“We appreciate the continued collaboration of FDA in assisting us to improve the availability and throughput of our COVID-19 diagnostic kit.”

By HospiMedica International staff writers
Posted on 03 Aug 2020

Applied DNA Sciences Inc. (Stony Brook, NY, USA) has been granted Emergency Use Authorization (EUA) amendment by the US Food and Drug Administration (FDA) that expands the installed base of PCR equipment platforms which can process the company’s Linea COVID-19 Assay Kit and introduces automation to significantly increase the throughput of the assay by use of robotic RNA extraction.

The EUA amendment extends the RT-PCR platform authorization from the Applied Biosystems (ThermoFisher Scientific) QuantStudio Dx to include Applied Biosystems’ QuantStudio 5 Real-Time PCR system (QS5).
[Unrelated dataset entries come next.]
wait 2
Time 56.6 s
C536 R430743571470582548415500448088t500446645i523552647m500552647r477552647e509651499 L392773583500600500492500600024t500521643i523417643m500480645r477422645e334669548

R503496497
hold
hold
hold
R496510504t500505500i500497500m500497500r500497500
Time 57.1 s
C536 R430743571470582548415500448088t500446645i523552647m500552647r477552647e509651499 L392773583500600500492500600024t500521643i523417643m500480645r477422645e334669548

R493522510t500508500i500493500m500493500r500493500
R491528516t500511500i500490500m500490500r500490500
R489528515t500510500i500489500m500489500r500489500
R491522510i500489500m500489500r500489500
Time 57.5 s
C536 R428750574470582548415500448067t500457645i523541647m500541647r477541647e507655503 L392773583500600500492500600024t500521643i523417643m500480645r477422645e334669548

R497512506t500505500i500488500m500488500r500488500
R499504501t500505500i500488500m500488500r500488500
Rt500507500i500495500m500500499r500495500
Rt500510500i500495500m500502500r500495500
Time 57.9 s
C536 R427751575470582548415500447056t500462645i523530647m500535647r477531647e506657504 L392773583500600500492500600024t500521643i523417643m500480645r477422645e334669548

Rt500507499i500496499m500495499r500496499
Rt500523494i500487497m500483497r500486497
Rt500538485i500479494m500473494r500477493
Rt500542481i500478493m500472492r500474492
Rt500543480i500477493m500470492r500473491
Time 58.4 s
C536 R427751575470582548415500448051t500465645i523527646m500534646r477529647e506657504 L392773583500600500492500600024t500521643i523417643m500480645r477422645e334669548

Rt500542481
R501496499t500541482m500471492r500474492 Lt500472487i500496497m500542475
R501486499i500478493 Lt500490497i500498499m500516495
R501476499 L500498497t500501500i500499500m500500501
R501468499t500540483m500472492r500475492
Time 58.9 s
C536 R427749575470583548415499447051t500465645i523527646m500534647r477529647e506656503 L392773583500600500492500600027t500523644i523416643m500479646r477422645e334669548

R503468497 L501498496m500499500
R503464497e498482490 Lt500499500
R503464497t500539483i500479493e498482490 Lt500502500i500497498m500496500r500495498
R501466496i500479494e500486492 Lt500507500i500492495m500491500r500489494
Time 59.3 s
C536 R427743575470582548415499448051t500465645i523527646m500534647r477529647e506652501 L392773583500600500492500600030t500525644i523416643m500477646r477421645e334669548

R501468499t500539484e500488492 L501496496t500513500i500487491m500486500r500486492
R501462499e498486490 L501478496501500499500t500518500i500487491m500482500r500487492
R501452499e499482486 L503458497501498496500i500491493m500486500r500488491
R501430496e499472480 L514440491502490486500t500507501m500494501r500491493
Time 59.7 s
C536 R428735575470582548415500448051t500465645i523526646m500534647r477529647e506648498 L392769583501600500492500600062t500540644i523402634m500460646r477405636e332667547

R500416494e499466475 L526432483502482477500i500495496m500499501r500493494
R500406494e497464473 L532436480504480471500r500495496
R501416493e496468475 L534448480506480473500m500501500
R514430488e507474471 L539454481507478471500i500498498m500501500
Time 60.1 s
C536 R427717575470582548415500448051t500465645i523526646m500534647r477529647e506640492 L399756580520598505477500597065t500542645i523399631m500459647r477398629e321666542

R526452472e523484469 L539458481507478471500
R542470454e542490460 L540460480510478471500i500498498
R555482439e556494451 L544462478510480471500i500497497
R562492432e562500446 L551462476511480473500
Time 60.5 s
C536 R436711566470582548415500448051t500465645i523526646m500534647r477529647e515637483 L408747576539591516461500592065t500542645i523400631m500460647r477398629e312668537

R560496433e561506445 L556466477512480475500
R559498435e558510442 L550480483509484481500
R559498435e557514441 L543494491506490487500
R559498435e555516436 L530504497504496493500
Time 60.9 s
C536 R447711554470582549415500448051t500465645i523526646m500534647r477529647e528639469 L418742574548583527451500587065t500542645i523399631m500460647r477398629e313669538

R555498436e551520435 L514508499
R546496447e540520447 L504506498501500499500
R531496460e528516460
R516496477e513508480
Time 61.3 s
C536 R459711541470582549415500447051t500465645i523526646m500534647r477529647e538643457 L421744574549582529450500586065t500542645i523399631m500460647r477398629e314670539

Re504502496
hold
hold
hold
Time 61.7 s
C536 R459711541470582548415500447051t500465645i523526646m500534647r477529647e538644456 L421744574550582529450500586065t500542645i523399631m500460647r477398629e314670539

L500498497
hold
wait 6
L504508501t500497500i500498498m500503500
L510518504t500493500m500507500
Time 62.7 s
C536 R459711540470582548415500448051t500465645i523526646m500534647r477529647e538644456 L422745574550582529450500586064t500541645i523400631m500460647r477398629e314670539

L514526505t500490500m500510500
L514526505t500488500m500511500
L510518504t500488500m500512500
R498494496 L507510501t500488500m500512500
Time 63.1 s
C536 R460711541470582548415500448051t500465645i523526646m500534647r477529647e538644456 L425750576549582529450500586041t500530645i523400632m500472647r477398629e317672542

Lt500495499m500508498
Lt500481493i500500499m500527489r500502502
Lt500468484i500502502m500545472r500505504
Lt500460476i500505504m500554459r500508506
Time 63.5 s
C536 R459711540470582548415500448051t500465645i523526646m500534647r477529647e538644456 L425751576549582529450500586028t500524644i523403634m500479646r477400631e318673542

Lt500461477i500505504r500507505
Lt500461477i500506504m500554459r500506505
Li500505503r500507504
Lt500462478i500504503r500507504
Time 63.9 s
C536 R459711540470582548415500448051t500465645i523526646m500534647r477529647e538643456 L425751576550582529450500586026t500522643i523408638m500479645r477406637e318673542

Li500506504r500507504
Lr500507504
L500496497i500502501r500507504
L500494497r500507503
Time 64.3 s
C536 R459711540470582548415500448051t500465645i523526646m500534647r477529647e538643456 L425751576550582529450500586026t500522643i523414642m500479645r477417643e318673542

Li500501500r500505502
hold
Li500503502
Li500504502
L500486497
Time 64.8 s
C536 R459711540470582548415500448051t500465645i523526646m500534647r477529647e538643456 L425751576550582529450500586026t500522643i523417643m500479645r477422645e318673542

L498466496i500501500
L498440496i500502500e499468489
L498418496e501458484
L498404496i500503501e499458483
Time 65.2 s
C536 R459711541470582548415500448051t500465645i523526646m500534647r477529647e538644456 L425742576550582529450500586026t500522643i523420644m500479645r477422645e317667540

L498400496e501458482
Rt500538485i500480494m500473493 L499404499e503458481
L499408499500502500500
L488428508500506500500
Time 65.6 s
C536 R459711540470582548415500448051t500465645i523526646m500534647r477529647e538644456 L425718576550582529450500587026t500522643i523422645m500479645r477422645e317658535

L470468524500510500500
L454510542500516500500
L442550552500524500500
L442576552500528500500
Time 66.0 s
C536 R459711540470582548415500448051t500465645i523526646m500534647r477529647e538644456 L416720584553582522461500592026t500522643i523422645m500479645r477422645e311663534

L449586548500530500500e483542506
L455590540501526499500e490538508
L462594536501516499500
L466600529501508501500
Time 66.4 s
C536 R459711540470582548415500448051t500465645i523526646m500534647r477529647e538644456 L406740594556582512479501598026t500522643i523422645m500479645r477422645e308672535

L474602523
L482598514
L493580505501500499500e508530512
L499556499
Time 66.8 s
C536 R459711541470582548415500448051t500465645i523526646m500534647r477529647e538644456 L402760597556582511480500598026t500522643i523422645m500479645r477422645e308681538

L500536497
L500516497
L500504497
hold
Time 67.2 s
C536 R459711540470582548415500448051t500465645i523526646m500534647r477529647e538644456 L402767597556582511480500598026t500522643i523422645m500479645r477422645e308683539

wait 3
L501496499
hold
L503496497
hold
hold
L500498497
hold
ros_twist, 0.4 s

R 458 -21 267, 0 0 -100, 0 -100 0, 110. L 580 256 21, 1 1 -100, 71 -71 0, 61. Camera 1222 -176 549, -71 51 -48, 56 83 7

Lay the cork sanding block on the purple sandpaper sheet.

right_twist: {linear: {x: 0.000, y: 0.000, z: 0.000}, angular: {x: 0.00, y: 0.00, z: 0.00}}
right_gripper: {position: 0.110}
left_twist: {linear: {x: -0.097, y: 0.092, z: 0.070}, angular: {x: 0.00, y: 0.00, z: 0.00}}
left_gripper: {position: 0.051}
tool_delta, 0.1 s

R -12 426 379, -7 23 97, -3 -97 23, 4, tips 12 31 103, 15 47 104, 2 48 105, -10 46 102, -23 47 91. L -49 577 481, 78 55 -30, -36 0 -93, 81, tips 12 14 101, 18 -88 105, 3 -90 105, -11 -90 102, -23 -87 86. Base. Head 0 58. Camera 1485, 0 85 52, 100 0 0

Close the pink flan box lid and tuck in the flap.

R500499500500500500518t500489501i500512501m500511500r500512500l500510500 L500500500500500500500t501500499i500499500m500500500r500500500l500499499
The amendment also authorizes the use of the Hamilton STARlet robotic automation in conjunction with the Omega Bio-tek Mag-Bind viral RNA Express kit to speed the process of extracting viral RNA from specimens and drive greater testing throughput. The company believes the amendment can greatly enhance the efficiency of laboratories across the US who adopt the diagnostic kit while expanding by more than tenfold the target installed base of authorized RT-PCR equipment. To match the potential for higher demand, the company is increasing production of its diagnostic kit.